Not sure what to make of the massive tax overhaul? Don’t worry, you’ve got some time to figure it out.

While most of the changes go into effect this month — and you might see a difference in your paycheck in February — you won’t file your tax return for the 2018 tax year until 2019.

Some people started scrambling before year’s end to boost their charitable giving, prepay property taxes and get in last-minute business expenses to take advantage of deductions that are going away or being reduced. Under the tax law, there’s a $10,000 deduction limit on all of your state and local taxes, including property taxes. Meanwhile, the standard deduction has been increased. It’s going up to $12,000 for individuals, $18,000 for heads of households, and $24,000 for married couples filing jointly. Since more people will likely take the standard deduction, they won’t itemize things such as donations and property taxes.

Like many other tax professionals, Mark F. Astrinos, a CPA and certified financial planner in San Francisco, cautioned against making moves without an overall plan. Tax “planning is not a singular event,” he said. “It’s constantly evolving as a result of tax law, financial markets and changes to your personal situation.”

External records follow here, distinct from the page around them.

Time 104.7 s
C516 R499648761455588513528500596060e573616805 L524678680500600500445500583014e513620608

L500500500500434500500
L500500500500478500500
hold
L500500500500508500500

The professionals’ advice: Start the new year looking at your taxes, not one deduction at a time, but from a comprehensive perspective.

“Tax decisions shouldn’t be made in a vacuum,” said Cari Weston, director of tax practice and ethics for the American Institute of CPAs. “Tax-planning moves should be part of a larger financial plan. It may make good sense to make payments now to accelerate a tax deduction, but if the family is struggling to pay basic expenses or anticipates a need for those funds in the near term, I would suggest against it.”

For instance, there are seven new income tax brackets: 10 percent, 12 percent, 22 percent, 24 percent, 32 percent, 35 percent and 37 percent.

“Changes to the tax brackets could mean you should file a new W-4 to adjust (payroll) withholdings,” said Brooke A. Salvini, a CPA and CFP based in Avila Beach, California.

If your tax rate is decreasing, consider changing your withholdings so you can get more of your money throughout the year. Then, if you’ve got debt, use the extra funds in your paycheck to pay it down and save on interest payments.